One needs to do something similar to this part of the code to run with multiple GPUs. https://github.com/google-research/seed_rl/blob/eff7aaa7ab5843547fbf383fcc747b7a8ca67632/common/utils.py#L42-L52

Can you show me the exact change you did to the code?

Apr 30 '20 09:04 lespeholt

Here is my change: https://github.com/Da-Capo/seed_rl/commit/a05ca9bd2daf26bccb020d53f356833b48c78783 If I use temp_grads, it will get an valueerror, but the clip_grads works well, so I wonder is the clip_grads synchronized correctly.

def apply_gradients(_):
  optimizer.apply_gradients(zip(temp_grads, agent.trainable_variables))

Could not convert from `tf.VariableAggregation` VariableAggregation.NONE to`tf.distribute.ReduceOp`
 type
Traceback (most recent call last):
  File "/usr/local/lib/python3.6/dist-packages/tensorflow_core/python/framework/op_def_library.py", l
ine 468, in _apply_op_helper
    preferred_dtype=default_dtype)
  File "/usr/local/lib/python3.6/dist-packages/tensorflow_core/python/framework/ops.py", line 1314, i
n convert_to_tensor
    ret = conversion_func(value, dtype=dtype, name=name, as_ref=as_ref)
  File "/usr/local/lib/python3.6/dist-packages/tensorflow_core/python/distribute/values.py", line 138
1, in _tensor_conversion_sync_on_read
    return var._dense_var_to_tensor(dtype=dtype, name=name, as_ref=as_ref)  # pylint: disable=protect
ed-access
  File "/usr/local/lib/python3.6/dist-packages/tensorflow_core/python/distribute/values.py", line 137
1, in _dense_var_to_tensor
    self.get(), dtype=dtype, name=name, as_ref=as_ref)
  File "/usr/local/lib/python3.6/dist-packages/tensorflow_core/python/distribute/values.py", line 322
, in get
    return self._get_cross_replica()
  File "/usr/local/lib/python3.6/dist-packages/tensorflow_core/python/distribute/values.py", line 134
6, in _get_cross_replica
    reduce_util.ReduceOp.from_variable_aggregation(self.aggregation),
  File "/usr/local/lib/python3.6/dist-packages/tensorflow_core/python/distribute/reduce_util.py", lin
e 50, in from_variable_aggregation
    "`tf.distribute.ReduceOp` type" % aggregation)
ValueError: Could not convert from `tf.VariableAggregation` VariableAggregation.NONE to`tf.distribute
.ReduceOp` type

Apr 30 '20 12:04 Da-Capo

Can you try:

def apply_gradients(_): optimizer.apply_gradients(zip([g + 0 for g in temp_grads], agent.trainable_variables))

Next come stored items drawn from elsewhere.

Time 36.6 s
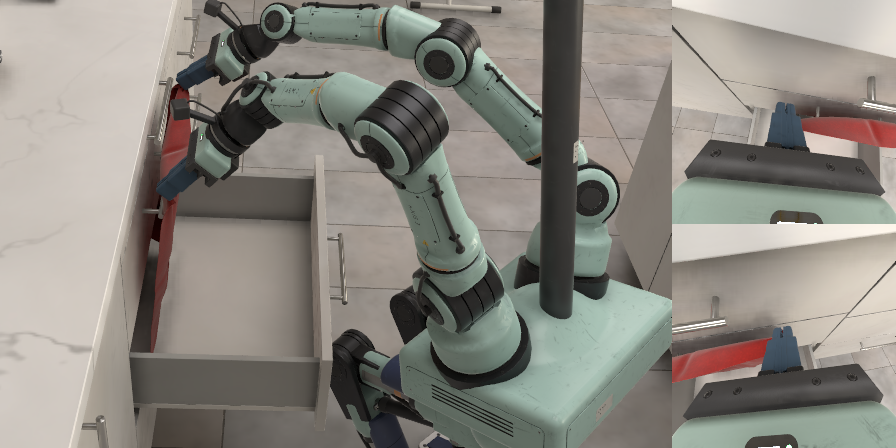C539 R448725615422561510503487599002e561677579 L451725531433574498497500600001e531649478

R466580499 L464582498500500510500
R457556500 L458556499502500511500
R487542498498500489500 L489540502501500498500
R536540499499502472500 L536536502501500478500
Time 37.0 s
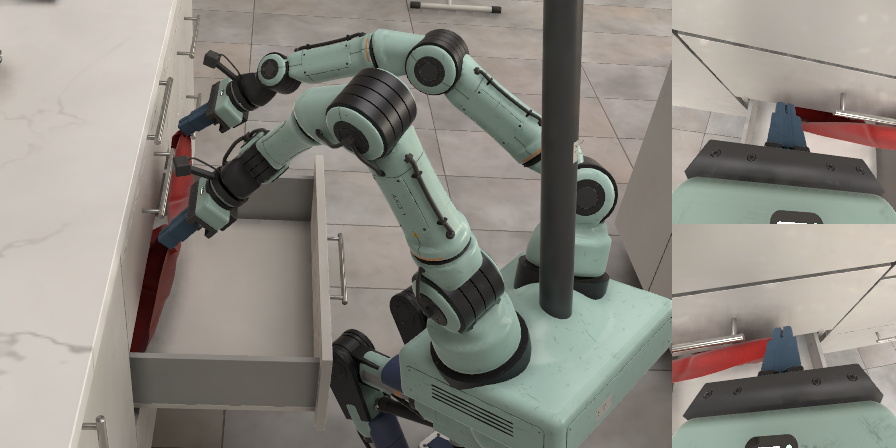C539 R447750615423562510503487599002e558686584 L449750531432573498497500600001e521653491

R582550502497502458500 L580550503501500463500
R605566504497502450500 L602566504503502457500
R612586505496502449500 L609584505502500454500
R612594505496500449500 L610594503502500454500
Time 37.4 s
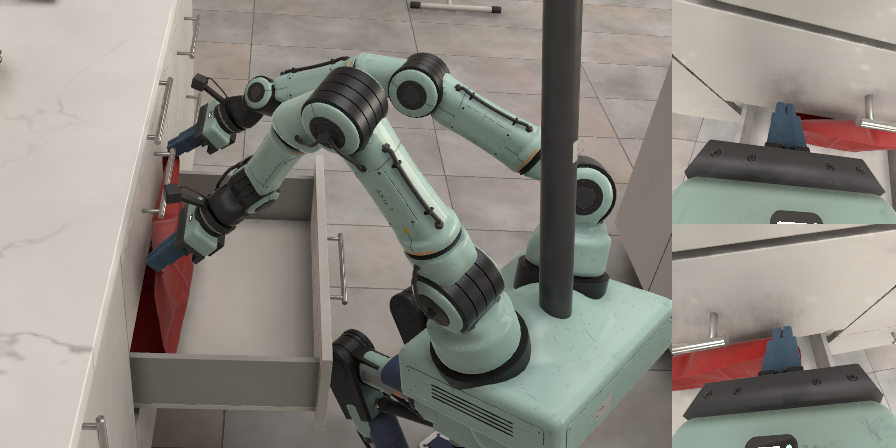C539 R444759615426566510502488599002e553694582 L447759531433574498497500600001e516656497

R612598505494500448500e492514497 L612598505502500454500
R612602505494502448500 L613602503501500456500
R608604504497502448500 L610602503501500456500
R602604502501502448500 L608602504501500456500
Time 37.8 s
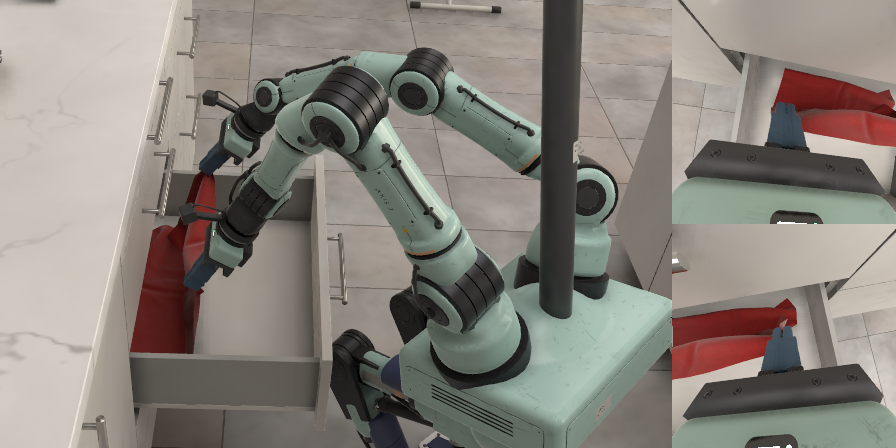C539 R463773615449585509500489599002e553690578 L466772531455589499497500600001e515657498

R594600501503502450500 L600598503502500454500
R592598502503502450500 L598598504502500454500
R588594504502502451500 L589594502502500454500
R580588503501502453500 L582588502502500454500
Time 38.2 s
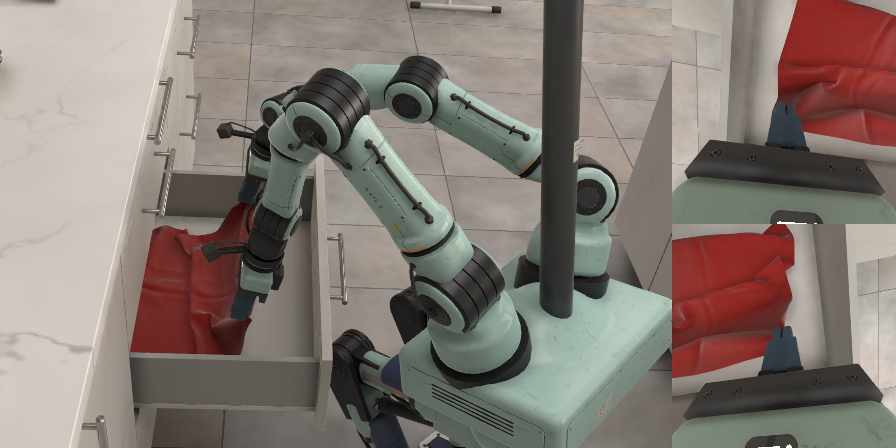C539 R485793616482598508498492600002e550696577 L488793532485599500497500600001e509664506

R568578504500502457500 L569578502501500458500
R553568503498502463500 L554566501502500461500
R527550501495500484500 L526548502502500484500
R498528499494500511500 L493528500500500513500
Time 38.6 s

def apply_gradients(_): optimizer.apply_gradients(zip([g.read_value() for g in temp_grads], agent.trainable_variables))

Apr 30 '20 15:04 lespeholt

One needs to do something similar to this part of the code to run with multiple GPUs.

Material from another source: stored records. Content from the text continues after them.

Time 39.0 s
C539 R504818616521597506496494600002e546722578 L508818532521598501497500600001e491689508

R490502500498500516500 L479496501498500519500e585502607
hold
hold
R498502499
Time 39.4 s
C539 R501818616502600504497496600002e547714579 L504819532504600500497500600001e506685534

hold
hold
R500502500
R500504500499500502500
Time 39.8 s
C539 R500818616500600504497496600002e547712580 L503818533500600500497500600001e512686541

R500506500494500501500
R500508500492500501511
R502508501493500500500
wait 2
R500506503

https://github.com/google-research/seed_rl/blob/eff7aaa7ab5843547fbf383fcc747b7a8ca67632/common/utils.py#L42-L52

@lespeholt I tried similar thing to train on multi GPU. It turns out that with MirroredStrategy we can't split the devices into inference devices and training devices as with TPU. Do you think it is the correct behaviour ? By the way it works by using a single strategy that uses all the devices.

May 04 '20 07:05 jrabary

temp_grad2=[g + 0 for g in temp_grads] because temp_grads are tf.VariableSynchronization.ON_READ,this operation triggers on_read event,temp2_grad should be the agrregation value of all replicas in different devies.But in fact temp2_grad obtain the same value as temp_grad when i use tf.print,Why ? thank you for your answering @lespeholt

May 04 '20 07:05 1576012404

within the experimental_run_v2 this shouldn't trigger a synchronization. Only outside experimental_run_v1

"we can't split the devices into inference devices and training devices as with TPU" what do you mean with "we can't"? what problems are you running into?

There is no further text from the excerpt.